The iconic Bell Tower is Iowa’s most outstanding attraction, according to state tourism officials.

Bell Tower hits a peak

Once-divisive tower named state’s top tourist attraction

Staff report

A new policy approved by the Greene County board of supervisors brought live and recorded music back to the Mahanay Memorial Carillon Tower after months of silence — and not a moment too soon.

The tower on April 28 was named rural Iowa’s most outstanding attraction by the Iowa Tourism Office and the Travel Federation of Iowa at the 2021 Iowa Tourism Awards.

Awards are divided into metro and rural distinctions.

Jefferson Matters: A Main Street & Chamber Community also won the rural award for outstanding promotional material.

“As one of the judges for the promotional materials category, I was so impressed by Jefferson’s ingenuity and focus on results through their campaign in 2020,” State Tourism Manager Amy Zeigler said in a statement. “It was a challenging year, and Jefferson is doing incredible work. My congratulations to the Mahanay Bell Tower staff and docents as well as your Main Street and Chamber staff on a job very well done.”

Completed in 1966, the tower — 168 feet and two inches in height — has been on a slow journey toward widespread acceptance.

Originally, according to a 1964 editorial in the Jefferson Herald, residents viewed Floyd Mahanay’s bequest as a “bizarre gift with little, if any, public benefit.”

And for the first 50 years, it clung to a dirty secret: It wasn’t actually capable of playing music.

It was, in fact, a carillon in name only.

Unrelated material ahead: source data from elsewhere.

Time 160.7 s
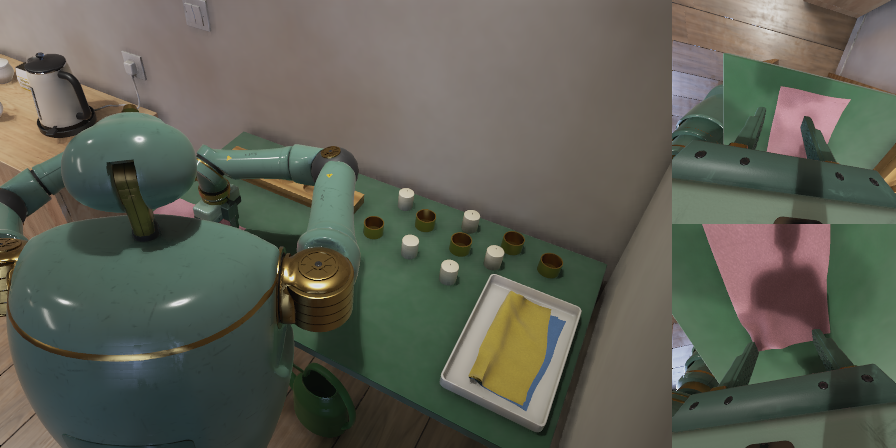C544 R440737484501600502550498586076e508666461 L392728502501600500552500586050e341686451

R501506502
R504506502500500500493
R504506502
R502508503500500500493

With only 14 bells, it technically was classified as a chime. Basically, with all due respect, the Mahanay Memorial Carillon Tower was a glorified doorbell.

The music that emanated from the tower for a generation — chiming renditions of everything from hymns to “Penny Lane” — wasn’t real. They were recordings of bells, blasted out over town through speakers.

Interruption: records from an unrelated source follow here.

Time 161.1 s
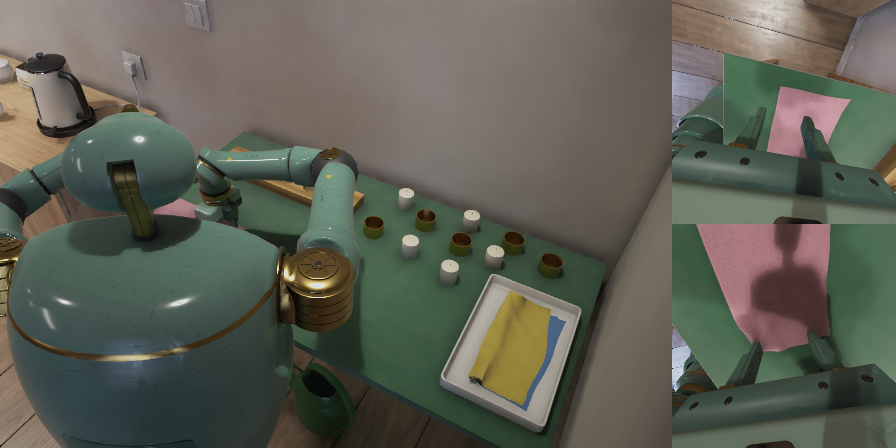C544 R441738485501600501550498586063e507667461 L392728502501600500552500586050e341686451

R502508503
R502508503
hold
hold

A carillon capable of playing music needs at least 23 bells.

But that all changed in 2017.

A campaign that started clear back in 1986 to add bells to the tower ended on a happy note with the unveiling of the current, four-octave, 47-bell carillon.

The Mahanay Memorial Carillon Tower is at last a true carillon — one of only four in the state of Iowa, along with Iowa State University’s famous, 50-bell carillon, a 47-bell carillon at the University of Northern Iowa in Cedar Falls and a 25-bell carillon at St. Paul’s Episcopal Cathedral in Des Moines.

The tower season officially opened May 1, with weekend hours only until Memorial Day, then daily from 10 a.m. to 4 p.m.